Nesting Navigators for Real App Shapes
Real apps rarely have one flat list of screens. They have tabs where each tab is a stack, or a stack that pushes a screen which is itself a set of tabs. React Navigation lets navigators nest arbitrarily, so you compose the shape you actually want.
import { createBottomTabNavigator } from '@react-navigation/bottom-tabs';
const HomeTabs = createBottomTabNavigator({
screens: {
Feed: FeedScreen,
Notifications: NotificationsScreen,
},
});
const RootStack = createNativeStackNavigator({
screens: {
HomeTabs: {
screen: HomeTabs,
options: { headerShown: false },
},
Settings: SettingsScreen,
},
});
const Navigation = createStaticNavigation(RootStack);
Here the root is a native stack whose first "screen" is an entire bottom-tab navigator. Tapping into Settings pushes a normal stack screen on top of the tabbed home, which is exactly how most production apps are structured.

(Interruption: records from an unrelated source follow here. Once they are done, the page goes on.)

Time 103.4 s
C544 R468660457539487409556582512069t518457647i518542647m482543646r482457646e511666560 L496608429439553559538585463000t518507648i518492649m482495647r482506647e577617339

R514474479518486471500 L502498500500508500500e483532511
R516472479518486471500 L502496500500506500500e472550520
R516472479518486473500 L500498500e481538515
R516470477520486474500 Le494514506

How It Fits Next to Expo Router
It is worth knowing where React Navigation sits in the broader ecosystem. Expo Router is a superset built directly on top of it: it swaps manual screen registration for file-based routing, in the spirit of frameworks like Next.js, and derives deep links automatically from your file paths. Because it sits on the same engine, any React Navigation component or API still works underneath. For brand-new Expo projects, file-based routing is often the recommended default, and you drop down to React Navigation directly when you need finer control or when you are working in a bare React Native app where file-based conventions are not a fit.
The other well-known alternative, Wix's react-native-navigation, renders each screen as a true native screen with no single shared JS root. That can feel slightly more native, but it comes with a more imperative model and is not available in Expo Go. React Navigation's JS-first architecture, enormous community, and best-in-class documentation are why it remains the default answer for most teams.
Where It Is Heading
React Navigation is actively maintained, and v7 is the current stable release. The v8 line is in alpha and has been deliberate about minimizing breaking changes: it brings better TypeScript types and makes native bottom tabs the default, building on the native tab primitives introduced during the v7 cycle. Progress reports point further toward modern React, leaning into features like Suspense, Standard Schema for validating params, and platform-aware colors. The throughline is clear: keep the friendly composable API that made the library a standard, while quietly getting more native and more type-safe underneath.
Wrapping Up
React Native gives you a blank canvas and no map. React Navigation hands you the map, the compass, and the well-worn roads that millions of apps already travel. Start with the native stack for fast, native-feeling transitions, lean on the static API for clean configuration and automatic typing, and keep .with() in your back pocket for the moments when a navigator needs to read a hook or wrap a provider. With those three ideas you can build everything from a two-screen prototype to a deeply nested production app, all without writing a line of native code.